The small plastic pieces are hard to see sometimes because they are just below the top of the water. Photos of container samples of water produce a barely clear thick looking liquid just loaded with tiny bits of colored pieces of "stuff" which are indeed partially decomposed bits of plastic.

Cleanup isn't really easy to do, in fact, it's next to impossible.

Afterall, the whole ocean would have to be skimmed, and cleaning up would have to take into consideration other equally huge challenges that would play a huge part in so gigantic an operation.

First of all, these areas or gyres, move constantly, and are incredibly huge. Transport, fuel, and just how to proceed is difficult to figure. Marine life such as much needed plankton also exists in the gyres.

How do you remove what you have to without obliterating the plankton as well?

Even the beach sand would have to be sifted to remove the concentrated garbage, plastics and debris.

Can we even begin to imagine what kind of a massive undertaking this would be?







So where does it all come from? Who is responsible for this ocean-garbage-patch? Us of course.

It is estimated that 80 percent is land based which include storm drains to a degree, and 20 percent comes from working ships and cruise ships.

But, it's the suspended plastic in the north-pacific-gyre that has such an impact.

It disintegrates so slowly. The tiny pieces in the meantime ingested by wildlife by accident, and other aquatic organisms are definately not doing them any good.

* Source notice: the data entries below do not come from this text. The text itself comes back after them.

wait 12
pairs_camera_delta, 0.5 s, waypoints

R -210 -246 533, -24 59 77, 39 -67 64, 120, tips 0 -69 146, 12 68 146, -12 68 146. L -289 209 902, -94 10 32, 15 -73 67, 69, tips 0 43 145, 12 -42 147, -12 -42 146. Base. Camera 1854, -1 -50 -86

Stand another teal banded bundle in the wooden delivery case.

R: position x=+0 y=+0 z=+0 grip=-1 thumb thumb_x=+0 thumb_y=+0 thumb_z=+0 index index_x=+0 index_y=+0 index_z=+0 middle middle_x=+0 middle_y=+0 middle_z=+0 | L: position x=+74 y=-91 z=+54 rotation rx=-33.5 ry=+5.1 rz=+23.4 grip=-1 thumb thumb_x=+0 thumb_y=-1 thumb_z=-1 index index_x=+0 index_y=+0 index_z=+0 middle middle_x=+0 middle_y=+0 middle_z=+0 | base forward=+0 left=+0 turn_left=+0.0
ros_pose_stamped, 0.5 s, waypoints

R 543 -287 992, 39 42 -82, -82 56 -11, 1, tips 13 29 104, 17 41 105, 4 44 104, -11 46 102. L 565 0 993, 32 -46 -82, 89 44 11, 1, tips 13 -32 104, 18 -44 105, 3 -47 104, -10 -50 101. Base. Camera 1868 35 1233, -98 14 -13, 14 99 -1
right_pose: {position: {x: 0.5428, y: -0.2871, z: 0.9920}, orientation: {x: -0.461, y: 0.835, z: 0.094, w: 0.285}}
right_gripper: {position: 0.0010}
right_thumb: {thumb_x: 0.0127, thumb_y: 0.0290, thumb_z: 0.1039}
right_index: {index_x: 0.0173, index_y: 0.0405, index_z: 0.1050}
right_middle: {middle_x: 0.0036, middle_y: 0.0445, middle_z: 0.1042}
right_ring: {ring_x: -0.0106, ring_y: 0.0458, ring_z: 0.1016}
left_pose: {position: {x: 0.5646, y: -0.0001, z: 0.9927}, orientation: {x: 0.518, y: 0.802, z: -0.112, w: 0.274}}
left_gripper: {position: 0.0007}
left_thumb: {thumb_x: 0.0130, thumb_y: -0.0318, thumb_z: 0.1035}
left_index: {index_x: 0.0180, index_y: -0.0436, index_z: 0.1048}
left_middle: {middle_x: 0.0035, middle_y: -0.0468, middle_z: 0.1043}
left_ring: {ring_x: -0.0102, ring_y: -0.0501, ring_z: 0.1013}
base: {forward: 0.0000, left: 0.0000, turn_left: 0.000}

There are pictures of dead birds, the very young and mature, that shows quite vividly as they decompose, that their stomachs are full of plastic pieces. They really can be fooled into thinking this is a good meal!

The chemicals, namely Bisphenol-A used to strengthen plastic, are leached into the water and are quite toxic.

This chemical in particular is linked though not conclusive, to genital deformities and different cancers of the body.

As they are ingested by small wildlife, and then ingested in turn by larger wildlife, the catastrophic effects and results move up the food chain.

Over 260 species worldwide are affected by this plastic marine garbage.

And what about the fish we eat?

If they have consumed this toxic chemical sludge, aren't we consuming it too?


The video is very telling, don't you think?

If the pictures of the north-pacific-gyre and all that it means isn't enough to make us think twice about everything we buy or don't buy, recycle or don't recycle properly, then I'm not sure what could.